Monday, June 27, 2011

Dear Mrs Macaulay,

I currently live in Toronto and I have a one-year-old daughter in Jamaica. I want to protect myself because her mother can be very spiteful at times. How much should I send each month to support her now that I’m in Canada? How do I go about getting a child support order and agreement on custody so I can still see my daughter?

 Thank you for your letter. I am always so happy to hear from fathers who care for their children and who want to ensure that they have a good relationship with them, and make proper provision for their support.

I cannot tell you exactly what monetary sum you should send for your daughter every month. But since you say that you are now in Canada I assume that you only recently went there. If I am correct in my assumption and you are the caring and responsible father I take you to be, I am sure you were providing for her before you left the island. Again, if I am correct in this assumption, you have the experience of providing a particular sum or sums of money for her monthly maintenance.

I would therefore advise in these circumstances, if you do not wish to obtain a figure from the daughter’s mother, that you add about 25 per cent to what you used to provide for your child each month and that at the end of each year you also increase the sum by a further 25 per cent.

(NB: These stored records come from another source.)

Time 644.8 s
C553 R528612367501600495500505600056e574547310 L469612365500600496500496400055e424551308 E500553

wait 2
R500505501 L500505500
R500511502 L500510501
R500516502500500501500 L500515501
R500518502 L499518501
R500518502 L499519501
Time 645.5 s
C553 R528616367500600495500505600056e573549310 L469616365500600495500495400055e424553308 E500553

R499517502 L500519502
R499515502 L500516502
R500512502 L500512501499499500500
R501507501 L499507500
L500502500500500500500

It would be best though for you to obtain orders of the court which would bind you and the mother of your daughter to specific obligations, especially as you say that the mother can be spiteful at times.

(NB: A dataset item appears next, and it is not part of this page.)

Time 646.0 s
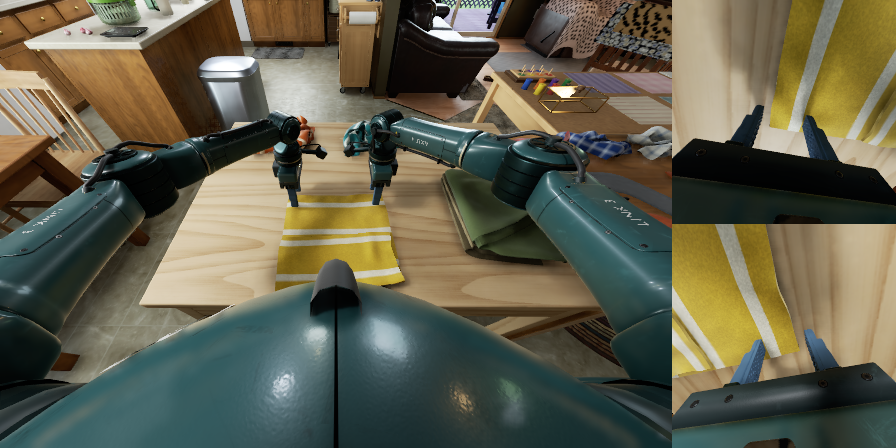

So how can you apply? Do you come to Jamaica on visits? I expect you plan to do so since you want to continue to see your daughter and spend time with her. As she is only one, this is more likely here in Jamaica because she clearly cannot travel by herself to visit you. So I would advise that on your next visit to Jamaica, you go to the Family Court in your parish (if there isn’t one, go to the Resident Magistrate’s Court in your parish) and speak to the Clerk of Courts about the applications which you wish to make with regard to your daughter.

You must explain that you are here on a visit and request a speedy hearing.

You can also make contact from Canada with the court (or have someone you know here go and do so on your behalf) so that the documents can either be sent to you or given to whoever you send for you to be filled in, completed and executed by you before a Notary Public. Thereafter, you can send it or your contact can get it to the court for you for the filing processes to be done and for service arrangements to be made for it to be served on your daughter’s mother.

You can also retain a lawyer here to prepare your applications and send them to you to be sworn before a Notary Public and returned to the lawyer for them to file, obtain a date, and arrange service on the child’s mother.

Remember all applications made to the Family Court or in the Resident Magistrate’s Court for these purposes are free — there are no court charges or any other kind of revenue collection for these proceedings. The only payment you have to make is if you obtain the services of a lawyer and then you would have to pay this person’s fees and any expenses they might have met for the service of the application.

You also ought to make an application for joint custody of the child, with care and control to the mother and access to you. Your access will have to be worked out by you for you to see her at specific time and days and/or have residential access of her for specific periods during your visits. When she is older you can ask the court to vary your access order so that she can visit you in Canada.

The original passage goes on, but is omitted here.